DRY it up.
var b='block',h='none',m='message',f='fade';
function s(i,d){document.getElementById(i).style.display=d}
function open(){s(m,b);s(f,b)}
function close(){s(m,h);s(f,h)}
With the whitespace and proper variable names (to be passed to a minifier), this looks like:
var show = 'block', hide = 'none', message = 'message', fade = 'fade';
function setStyle(id, display) {
document.getElementById(id).style.display=display;
}
function open() {
setStyle(message, show);
setStyle(fade, show);
}
function close() {
setStyle(message, hide);
setStyle(fade, hide);
}
There are some best-practices which don't relate to the question but are worth considering if your project grows beyond this trivial situation:
- Use a minifier. My favorite is uglifyjs. This allows you to use meaningful variable names in your unminified code (like the second example). The minifier will output code more like (but probably even better than) the first example. Even with a minifier, keep thinking about what it can and cannot do - creating a private shortcut to a long public API like document.getElementById can aid the minification if you use that API frequently. Look at the minified code to make sure there isn't something you can do to optimize it.

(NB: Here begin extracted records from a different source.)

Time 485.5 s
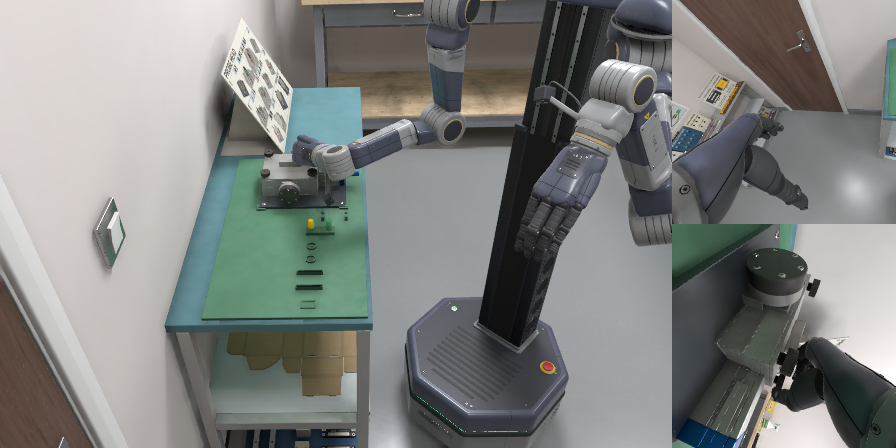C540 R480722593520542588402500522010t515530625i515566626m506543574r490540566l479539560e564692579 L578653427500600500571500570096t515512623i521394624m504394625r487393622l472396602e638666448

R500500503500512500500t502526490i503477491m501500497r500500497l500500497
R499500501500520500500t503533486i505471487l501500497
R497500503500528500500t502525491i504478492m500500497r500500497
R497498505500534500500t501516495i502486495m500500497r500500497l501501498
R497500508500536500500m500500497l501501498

- Separate your javascript into .js modules that are loaded separate from the page and asychrounously, if possible.
- Manage all your static assets (like the .js modules) so they have a long cache timeout - use the
Expires:
http header. Then change their URLs when they actually change. This way, clients can cache them indefinitely until you change them & then the client will immediately fetch a new version.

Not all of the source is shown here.